Mortgage Calculator

Calculate your monthly repayment, total interest, and cost over the loan term.

Monthly Repayment
Quick Answer

Multiply your loan amount by [r(1+r)^n] ÷ [(1+r)^n − 1], where r is your monthly interest rate (annual rate ÷ 12) and n is total payments (years × 12). On a $400,000 loan at 6.5% for 30 years, the monthly payment is $2,528.

How to calculate mortgage payments

Your monthly mortgage payment depends on three things: the loan amount (principal), the annual interest rate, and the loan term. The standard formula is M = P[r(1+r)^n] / [(1+r)^n - 1], where r is your monthly interest rate and n is the total number of monthly payments.
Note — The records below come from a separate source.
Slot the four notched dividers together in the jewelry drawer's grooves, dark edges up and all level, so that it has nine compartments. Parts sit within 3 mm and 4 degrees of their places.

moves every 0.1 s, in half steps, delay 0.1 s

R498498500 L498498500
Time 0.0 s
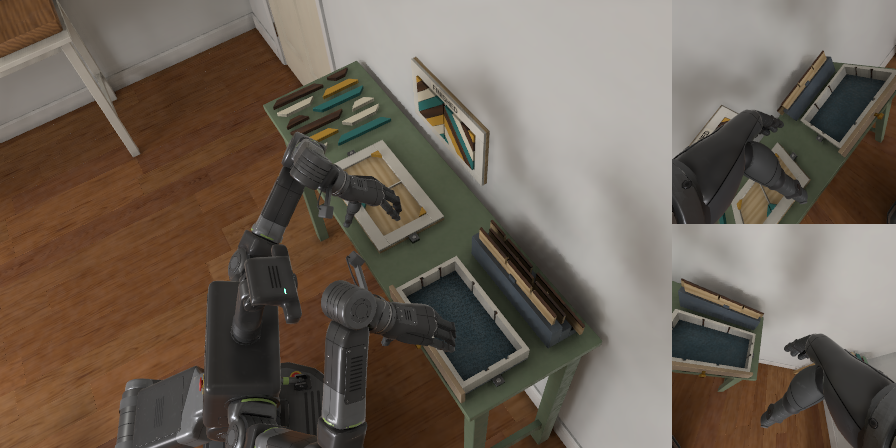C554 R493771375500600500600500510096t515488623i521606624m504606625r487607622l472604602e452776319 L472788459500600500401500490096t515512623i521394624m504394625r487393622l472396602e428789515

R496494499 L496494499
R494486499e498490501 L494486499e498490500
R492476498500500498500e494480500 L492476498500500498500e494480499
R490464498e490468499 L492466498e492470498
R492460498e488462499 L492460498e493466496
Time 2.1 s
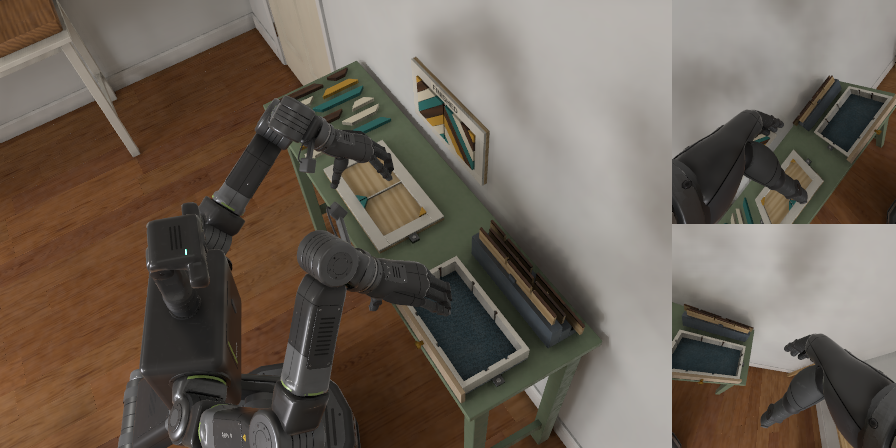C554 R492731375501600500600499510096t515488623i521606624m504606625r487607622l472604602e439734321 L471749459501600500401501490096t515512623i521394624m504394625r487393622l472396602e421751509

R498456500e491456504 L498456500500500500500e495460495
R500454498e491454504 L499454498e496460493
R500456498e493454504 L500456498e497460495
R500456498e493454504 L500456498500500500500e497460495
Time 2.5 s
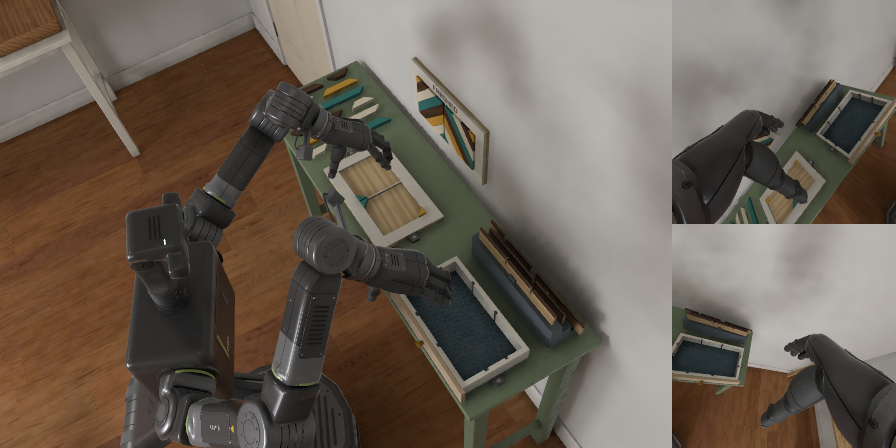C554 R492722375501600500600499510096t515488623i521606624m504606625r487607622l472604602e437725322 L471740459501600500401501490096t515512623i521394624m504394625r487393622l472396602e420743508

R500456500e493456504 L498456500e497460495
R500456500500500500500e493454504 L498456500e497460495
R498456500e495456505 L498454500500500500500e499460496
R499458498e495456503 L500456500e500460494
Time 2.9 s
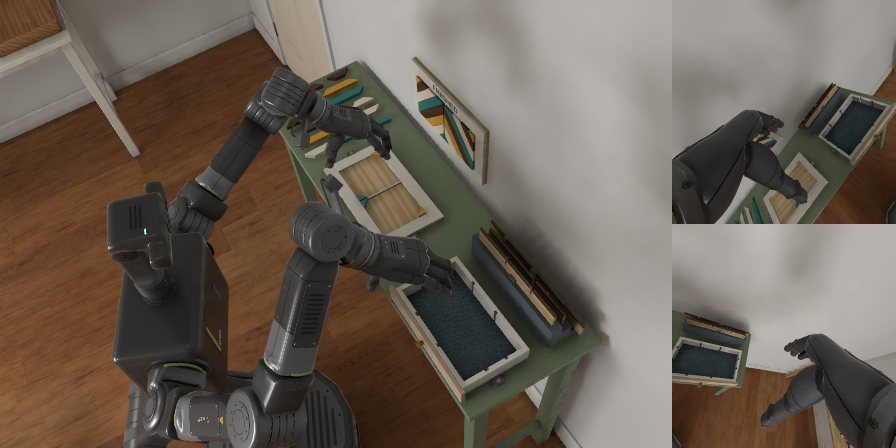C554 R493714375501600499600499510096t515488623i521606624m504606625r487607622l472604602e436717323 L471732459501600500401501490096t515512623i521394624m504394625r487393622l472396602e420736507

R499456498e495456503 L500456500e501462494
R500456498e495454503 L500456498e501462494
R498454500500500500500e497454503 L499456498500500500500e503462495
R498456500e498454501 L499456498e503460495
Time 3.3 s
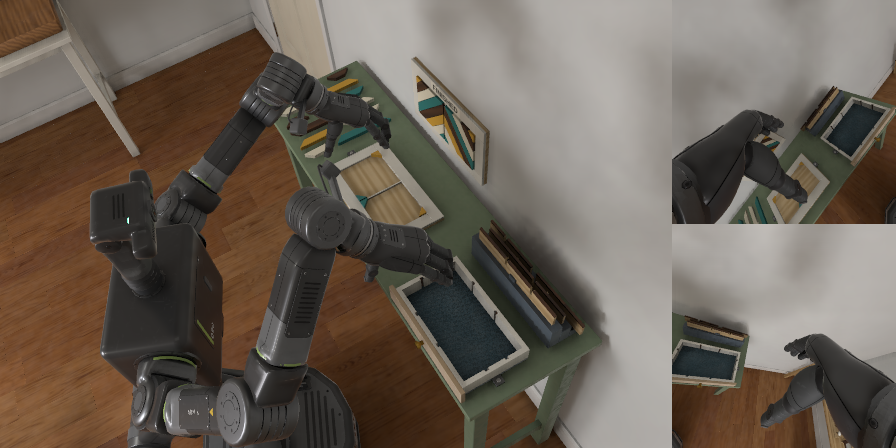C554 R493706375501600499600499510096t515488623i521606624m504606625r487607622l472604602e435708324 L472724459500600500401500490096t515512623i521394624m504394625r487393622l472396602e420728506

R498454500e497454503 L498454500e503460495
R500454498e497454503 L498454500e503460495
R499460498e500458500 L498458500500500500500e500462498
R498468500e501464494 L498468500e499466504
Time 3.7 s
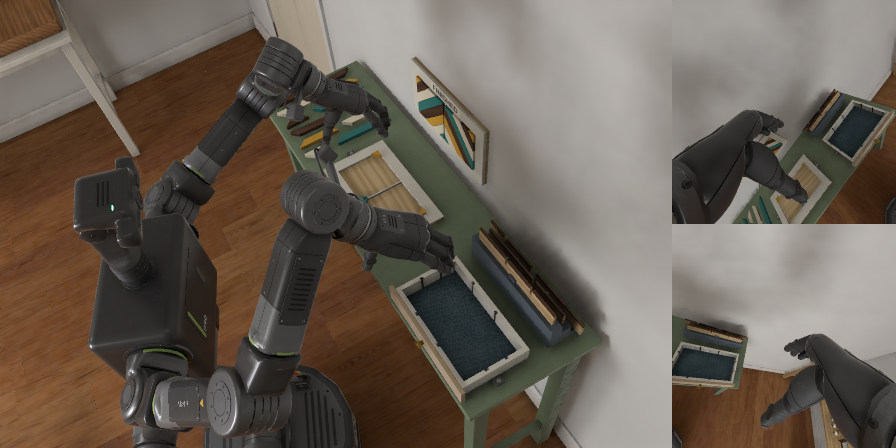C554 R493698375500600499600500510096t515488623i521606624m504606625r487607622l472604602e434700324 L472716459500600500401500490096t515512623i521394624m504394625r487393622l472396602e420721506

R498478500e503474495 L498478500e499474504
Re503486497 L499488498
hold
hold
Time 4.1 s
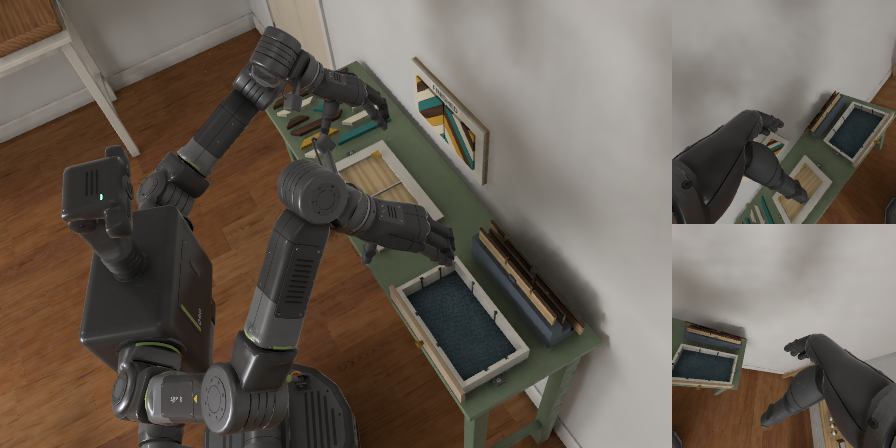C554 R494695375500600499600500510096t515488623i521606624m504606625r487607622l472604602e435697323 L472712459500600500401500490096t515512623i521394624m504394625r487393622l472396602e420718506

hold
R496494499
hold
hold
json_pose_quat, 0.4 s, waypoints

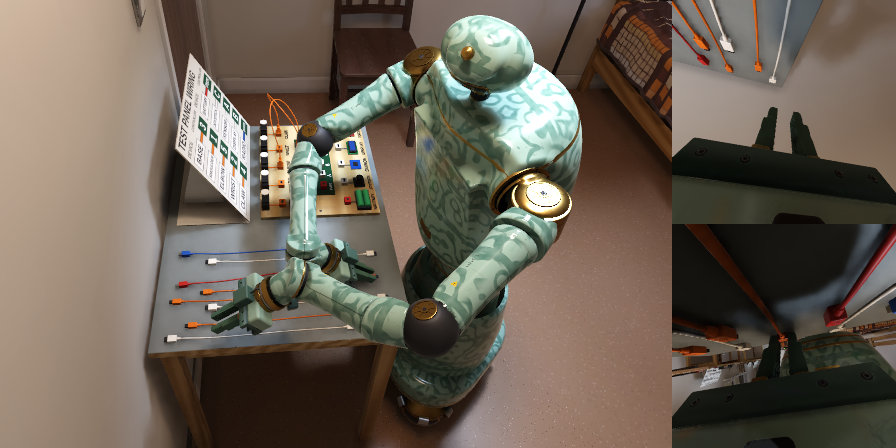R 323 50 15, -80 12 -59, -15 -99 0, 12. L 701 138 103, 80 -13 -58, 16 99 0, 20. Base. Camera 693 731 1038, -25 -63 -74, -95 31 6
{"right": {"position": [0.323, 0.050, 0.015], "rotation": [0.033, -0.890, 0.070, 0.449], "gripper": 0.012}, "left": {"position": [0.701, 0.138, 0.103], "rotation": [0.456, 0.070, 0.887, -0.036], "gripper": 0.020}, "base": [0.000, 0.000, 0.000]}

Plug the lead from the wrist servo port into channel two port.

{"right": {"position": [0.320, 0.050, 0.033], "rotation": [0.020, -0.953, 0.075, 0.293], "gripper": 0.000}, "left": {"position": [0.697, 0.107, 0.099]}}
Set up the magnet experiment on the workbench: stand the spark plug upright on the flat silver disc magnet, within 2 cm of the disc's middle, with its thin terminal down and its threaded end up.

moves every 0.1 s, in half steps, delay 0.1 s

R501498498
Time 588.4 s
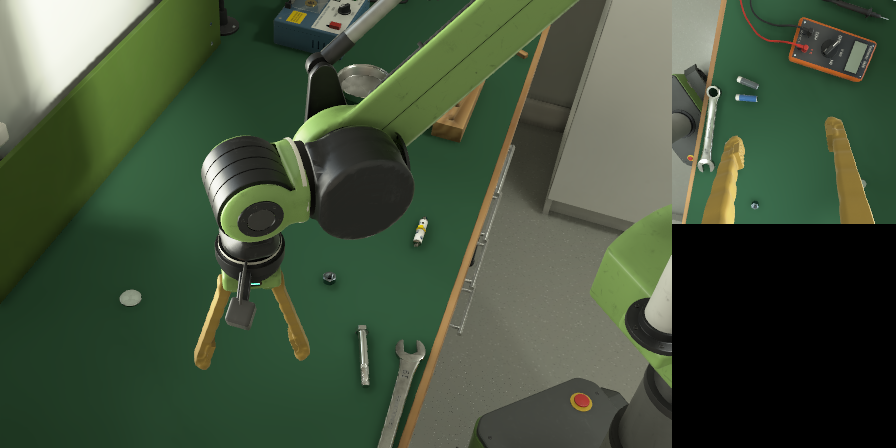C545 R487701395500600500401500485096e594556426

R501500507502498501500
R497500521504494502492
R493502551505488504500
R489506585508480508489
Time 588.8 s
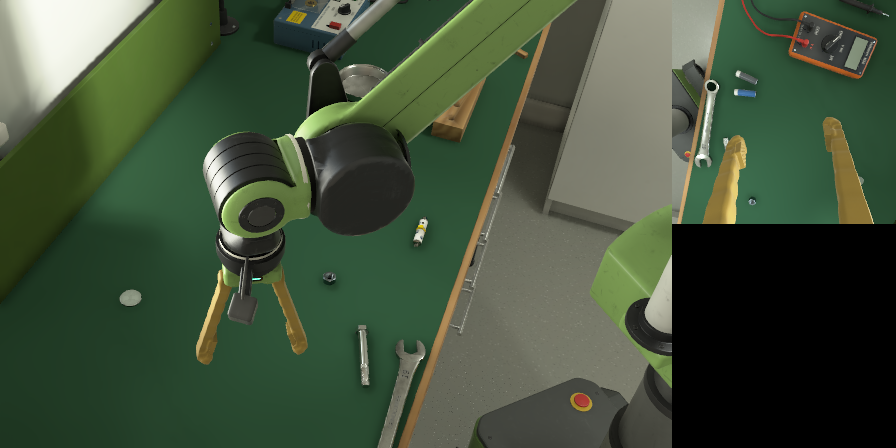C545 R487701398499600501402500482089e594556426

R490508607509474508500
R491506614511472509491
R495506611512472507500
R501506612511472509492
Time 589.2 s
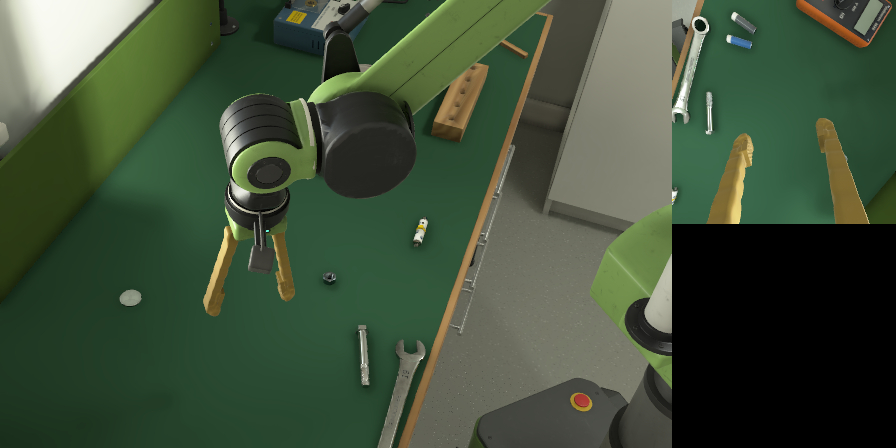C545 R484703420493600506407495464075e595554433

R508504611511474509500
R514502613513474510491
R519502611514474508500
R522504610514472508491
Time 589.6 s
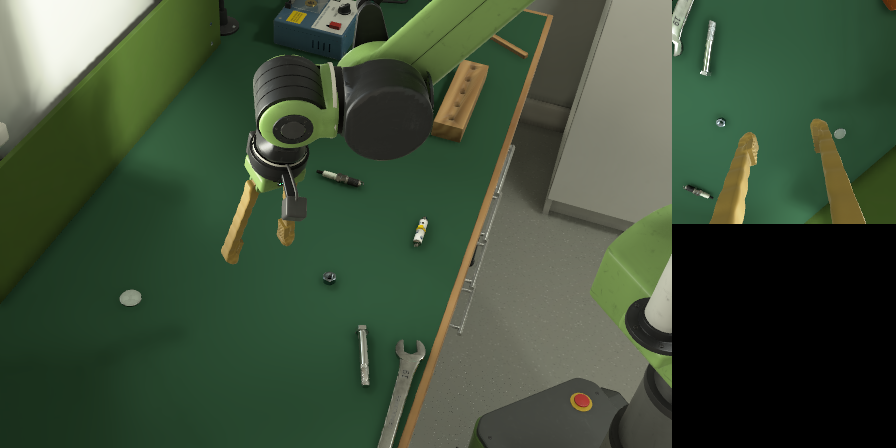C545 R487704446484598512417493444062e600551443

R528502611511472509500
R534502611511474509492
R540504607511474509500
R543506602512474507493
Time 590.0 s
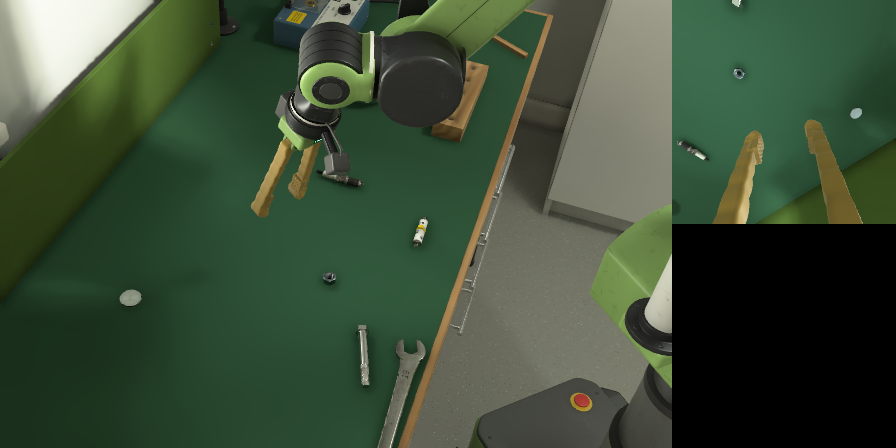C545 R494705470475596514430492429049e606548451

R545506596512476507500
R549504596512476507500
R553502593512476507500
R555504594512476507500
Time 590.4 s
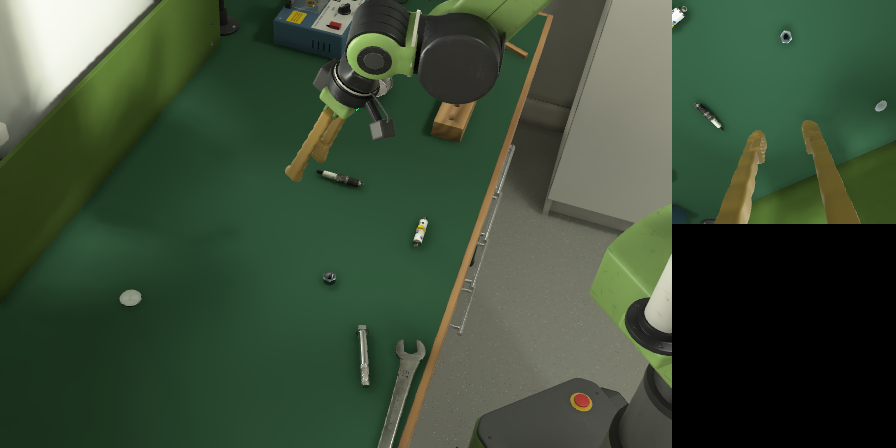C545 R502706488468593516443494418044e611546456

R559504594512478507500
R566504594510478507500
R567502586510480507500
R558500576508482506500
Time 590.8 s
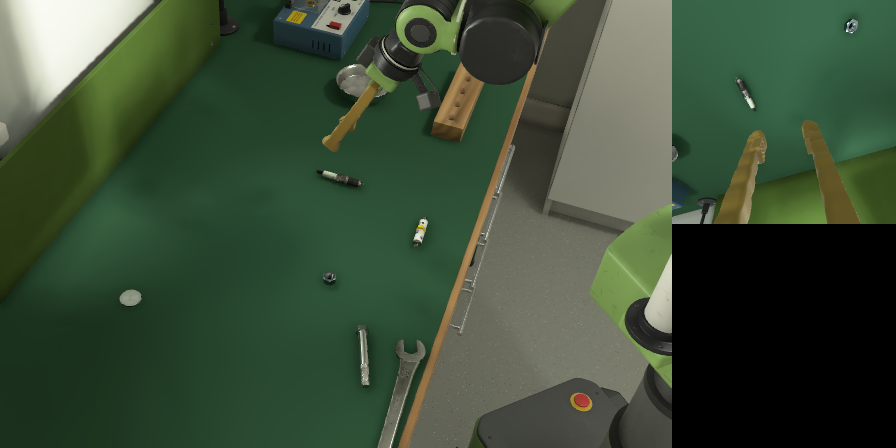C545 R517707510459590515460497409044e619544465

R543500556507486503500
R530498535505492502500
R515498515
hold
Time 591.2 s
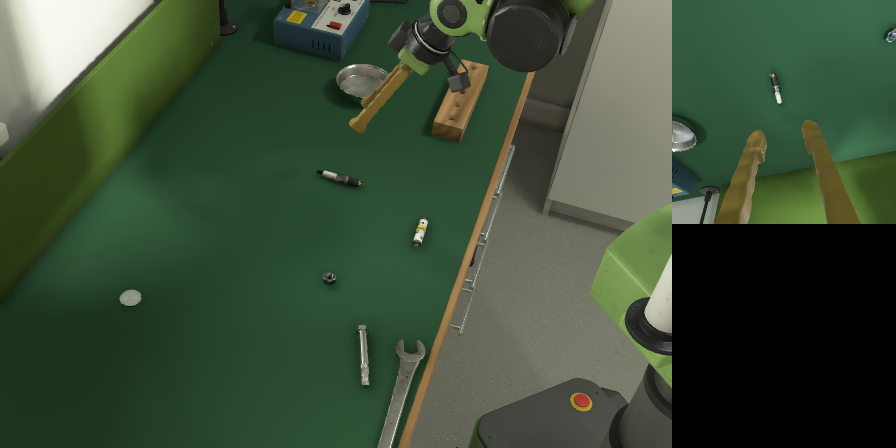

This calculator handles the math and generates a full year-by-year amortisation table.

How much does interest add to the total cost?

On a $400,000 mortgage at 5.5% over 25 years, the monthly payment is about $2,449 — but the total paid over the life of the loan is around $734,700. That's $334,700 in interest on top of the $400,000 principal. A lower rate or shorter term dramatically reduces this total. Reducing the term from 25 to 20 years at the same rate saves roughly $80,000 in interest.

What is an amortisation schedule?

In the early years of a mortgage, most of each payment goes to interest rather than reducing the loan balance. As the balance falls, the interest portion shrinks and more of each payment goes to principal. The amortisation table below the calculator shows this split year by year, which helps you understand how much equity you're building each year.

15 vs. 25 vs. 30-year term

A shorter loan term means higher monthly payments but far less total interest. A longer term reduces monthly outgoings but increases the total cost significantly. Use the calculator to compare terms side by side — the difference in total interest between a 15-year and 30-year mortgage on the same loan is often six figures.

Frequently asked questions

How do you calculate a monthly mortgage payment?

Use the formula M = P[r(1+r)^n] / [(1+r)^n - 1], where P is the loan amount, r is the monthly interest rate (annual rate ÷ 12), and n is total payments (years × 12). This calculator does it automatically.

What is an amortisation schedule?

An amortisation schedule shows how each payment is split between principal and interest over the loan term. Early payments are mostly interest. Later payments are mostly principal. The yearly breakdown below the calculator shows this progression.

How much does a higher interest rate add to the total?

On a $400,000 30-year mortgage, the difference between 5% and 6% interest is about $230/month and over $80,000 in total interest. Even a 0.5% rate reduction saves tens of thousands of pounds — which is why comparing lenders matters so much.

Is a 15-year or 30-year mortgage better?

A 15-year mortgage costs less in total interest and builds equity faster, but monthly payments are higher. A 30-year mortgage has lower payments but significantly higher total interest. The right choice depends on your cash flow and other financial priorities.

What is the difference between mortgage calculator and loan calculator?

A mortgage calculator is specifically designed for home loans, often including property-specific factors. A general loan calculator uses the same math but applies to any amortising loan — car loans, personal loans, student loans. The payment formula is identical.